During arguments before the Catholic Court, the town board of Greece stressed that it was really fighting not just for Christian prayers, but for the right of all people to express their religious views regardless of their faith. But they were violating number 9 of the first iteration of the Ten Commandments (there were two) that forbids lying. There is a reason the plaintiffs in the case, Jewish and non-believers, brought the lawsuit against the town in the first place and argued that the predominately Christian prayers were violations of the Establishment Clause of the First Amendment. The Catholic Court disabused the plaintiffs of their false belief that the Establishment Clause was valid when it ruled against the Jewish and atheist plaintiffs. Now, it is constitutional for the establishment of government prayers that the town of Greece can reserve for purveyors the one faith that exists with the “primary purpose of sharing a religious perspective;” the Christian perspective.

It was certain the High Court’s Greece v. Galloway ruling was going to result in establishing the predominate faith in the town (Christianity) as the sole government meeting prayer offerings. Prior to the Court’s ruling, only four non-traditional Christian prayers were offered over the course of several years, and the Alliance Defending Freedom’s new template policy is specific that only faiths with an “established presence for the primary purpose of sharing a religious perspective” and was tailor-made for a city clerk to select Christian-only prayer offerings.

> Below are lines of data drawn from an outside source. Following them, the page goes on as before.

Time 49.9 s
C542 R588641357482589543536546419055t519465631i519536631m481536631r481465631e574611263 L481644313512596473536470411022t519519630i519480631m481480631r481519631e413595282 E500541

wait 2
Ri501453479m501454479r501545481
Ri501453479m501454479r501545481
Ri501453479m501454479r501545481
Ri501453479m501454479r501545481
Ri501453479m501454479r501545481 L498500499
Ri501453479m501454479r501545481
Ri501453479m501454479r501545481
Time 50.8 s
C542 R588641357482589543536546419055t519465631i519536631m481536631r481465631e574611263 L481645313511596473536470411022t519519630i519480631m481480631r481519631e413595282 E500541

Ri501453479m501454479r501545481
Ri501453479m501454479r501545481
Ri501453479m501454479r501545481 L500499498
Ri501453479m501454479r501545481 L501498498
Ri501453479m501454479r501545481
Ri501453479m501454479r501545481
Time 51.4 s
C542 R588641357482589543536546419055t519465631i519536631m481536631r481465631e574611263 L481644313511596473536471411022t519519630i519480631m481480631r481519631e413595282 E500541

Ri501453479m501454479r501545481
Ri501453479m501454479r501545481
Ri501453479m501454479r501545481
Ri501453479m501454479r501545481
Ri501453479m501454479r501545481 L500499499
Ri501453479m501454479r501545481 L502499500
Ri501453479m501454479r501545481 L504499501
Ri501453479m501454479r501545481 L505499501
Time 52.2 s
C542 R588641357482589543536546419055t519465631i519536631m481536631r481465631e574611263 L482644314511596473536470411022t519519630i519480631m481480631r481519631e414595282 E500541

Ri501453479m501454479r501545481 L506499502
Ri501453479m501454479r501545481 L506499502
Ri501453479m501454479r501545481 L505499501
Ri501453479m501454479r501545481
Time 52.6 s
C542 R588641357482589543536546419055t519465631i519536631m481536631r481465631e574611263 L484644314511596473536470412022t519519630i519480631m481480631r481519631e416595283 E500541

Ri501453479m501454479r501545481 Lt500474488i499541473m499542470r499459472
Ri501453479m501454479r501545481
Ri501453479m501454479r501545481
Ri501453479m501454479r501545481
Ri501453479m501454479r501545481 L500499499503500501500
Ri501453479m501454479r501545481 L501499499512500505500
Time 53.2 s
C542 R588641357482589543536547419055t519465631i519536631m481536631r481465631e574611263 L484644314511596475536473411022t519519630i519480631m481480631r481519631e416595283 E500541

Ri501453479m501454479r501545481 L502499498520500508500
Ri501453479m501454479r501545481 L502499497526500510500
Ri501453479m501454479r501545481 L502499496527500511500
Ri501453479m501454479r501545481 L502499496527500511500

The Catholics on the High Court made a serious error in ruling that any government prayers were constitutional. Conservative Christians are notorious for taking liberties to impose their religion on the entire population, and regardless the Catholic Court’s pathetic reasoning that tradition dictated government prayers were Constitutional, they knew the ruling would result in establishing Christian-only prayers at government meetings because Justice Elena Kagan warned them. The tragedy is that now that the ADF has a religious edict in place in the form of a fill-in template, it is just a matter of time before cities across America will mandate Christian-only prayers and deny other faiths and non-believers their free exercise of religion. Atheists and agnostics were denied their freedom of speech because they do not pray, have no well-established assembly, and have no religious perspective to share.